Often underappreciated, the SVG viewBox
attribute sets the stage for us to place our elements. By specifying four numbers, min-x
, min-y
, width
, height
, we specify the relative size of our canvas. All of our elements’ heights, widths, and positions will be relative to this canvas. So this SVG has a fairly large red box:
<!-- 100 x 70 grid, starting at 0, 0 -->
<svg viewBox="0 0 100 70">
<rect height="50" width="50" fill="red"/>
</svg>
And this SVG, the same rectangle takes up a fraction of the space, because the viewBox
is 10 times as large.
<!-- 1000 x 700 grid, starting at 0, 0 -->
<svg viewBox="0 0 1000 700">
<rect height="50" width="50" fill="red"/>
</svg>
There are more in-depth sources you can consult if you want to further understand the principals at play here. The most important bit to understand is the relative size and shape of the grid we’re using. I’ll make note of the relative grid for the next few examples.

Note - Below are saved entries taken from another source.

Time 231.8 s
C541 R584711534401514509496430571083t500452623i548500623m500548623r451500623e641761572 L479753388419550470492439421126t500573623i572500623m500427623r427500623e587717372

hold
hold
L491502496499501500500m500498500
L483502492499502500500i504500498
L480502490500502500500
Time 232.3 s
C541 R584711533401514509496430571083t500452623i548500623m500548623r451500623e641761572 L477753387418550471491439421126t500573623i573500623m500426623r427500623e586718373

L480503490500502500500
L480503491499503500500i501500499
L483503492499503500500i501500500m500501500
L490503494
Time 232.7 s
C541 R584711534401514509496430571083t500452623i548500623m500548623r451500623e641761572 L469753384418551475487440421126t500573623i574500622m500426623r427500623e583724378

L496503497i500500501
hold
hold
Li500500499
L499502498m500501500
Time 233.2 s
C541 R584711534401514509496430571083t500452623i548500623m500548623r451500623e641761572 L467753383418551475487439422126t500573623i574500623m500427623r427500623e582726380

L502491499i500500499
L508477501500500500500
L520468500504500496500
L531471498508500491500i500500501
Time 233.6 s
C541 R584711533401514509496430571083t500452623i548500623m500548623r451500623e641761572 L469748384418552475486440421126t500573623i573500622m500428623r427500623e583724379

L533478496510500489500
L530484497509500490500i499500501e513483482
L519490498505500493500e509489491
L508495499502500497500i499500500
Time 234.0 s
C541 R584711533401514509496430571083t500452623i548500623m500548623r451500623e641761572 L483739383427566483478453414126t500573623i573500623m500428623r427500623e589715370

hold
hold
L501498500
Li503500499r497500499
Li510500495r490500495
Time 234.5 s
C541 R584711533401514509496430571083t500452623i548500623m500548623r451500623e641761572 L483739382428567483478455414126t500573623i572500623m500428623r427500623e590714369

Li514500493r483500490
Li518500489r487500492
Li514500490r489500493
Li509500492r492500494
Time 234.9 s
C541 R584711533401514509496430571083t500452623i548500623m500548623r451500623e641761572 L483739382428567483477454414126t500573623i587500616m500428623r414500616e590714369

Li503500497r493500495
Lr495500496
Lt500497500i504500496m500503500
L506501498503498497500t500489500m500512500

Let’s try to plot this series: [(0, 5); (2, 8); (4, 7); (5, 8); (6, 9)]. As a first attempt at plotting it, let’s do the naïve thing and just stick it into an SVG as-is:
<!-- 10 x 10 grid, starting at 0, 0 -->
<svg viewBox="0 0 10 10">
<circle cx="0" cy="5" r="0.25" fill="#000" />
<circle cx="2" cy="8" r="0.25" fill="#000" />
<circle cx="4" cy="7" r="0.25" fill="#000" />
<circle cx="5" cy="8" r="0.25" fill="#000" />
<circle cx="6" cy="9" r="0.25" fill="#000" />
</svg>
First of all, our data is upside down, so we should probably fix that. Let’s flip the data upside down (-y) and add an offset (-y + 10) to get it back onto our viewBox
:
x | y | -y | -y + 10 |
---|---|---|---|
0 | 5 | -5 | 5 |
2 | 8 | -8 | 2 |
4 | 7 | -7 | 3 |
5 | 8 | -8 | 2 |
6 | 9 | -9 | 1 |
Plot of x and -y + 10:
<!-- 10 x 10 grid, starting at 0, 0 -->
<svg viewBox="0 0 10 10">
<circle cx="0" cy="5" r="0.25" fill="#000" />
<circle cx="2" cy="2" r="0.25" fill="#000" />
<circle cx="4" cy="3" r="0.25" fill="#000" />
<circle cx="5" cy="2" r="0.25" fill="#000" />
<circle cx="6" cy="1" r="0.25" fill="#000" />
</svg>
Okay, better, it actually looks like our data, but it’s a little off the page. Let’s shift the x coordinates a bit(x’), but keep the same output:
x’ | -y + 10 |
---|---|
2 | 5 |
4 | 2 |
6 | 3 |
7 | 2 |
8 | 1 |
Plot of x’ and -y + 10:
<!-- 10 x 10 grid, starting at 0, 0 -->
<svg viewBox="0 0 10 10">
<circle cx="2" cy="5" r="0.25" fill="#000" />
<circle cx="4" cy="2" r="0.25" fill="#000" />
<circle cx="6" cy="3" r="0.25" fill="#000" />
<circle cx="7" cy="2" r="0.25" fill="#000" />
<circle cx="8" cy="1" r="0.25" fill="#000" />
</svg>
Close enough. We’ve now got a basic plot of our data within an SVG and we’ve handled some of the most common transformations we will need to perform on that data. For the rest of the this post we’ll perform our transforms with functions instead of manually. Now let’s start integrating our charts with React.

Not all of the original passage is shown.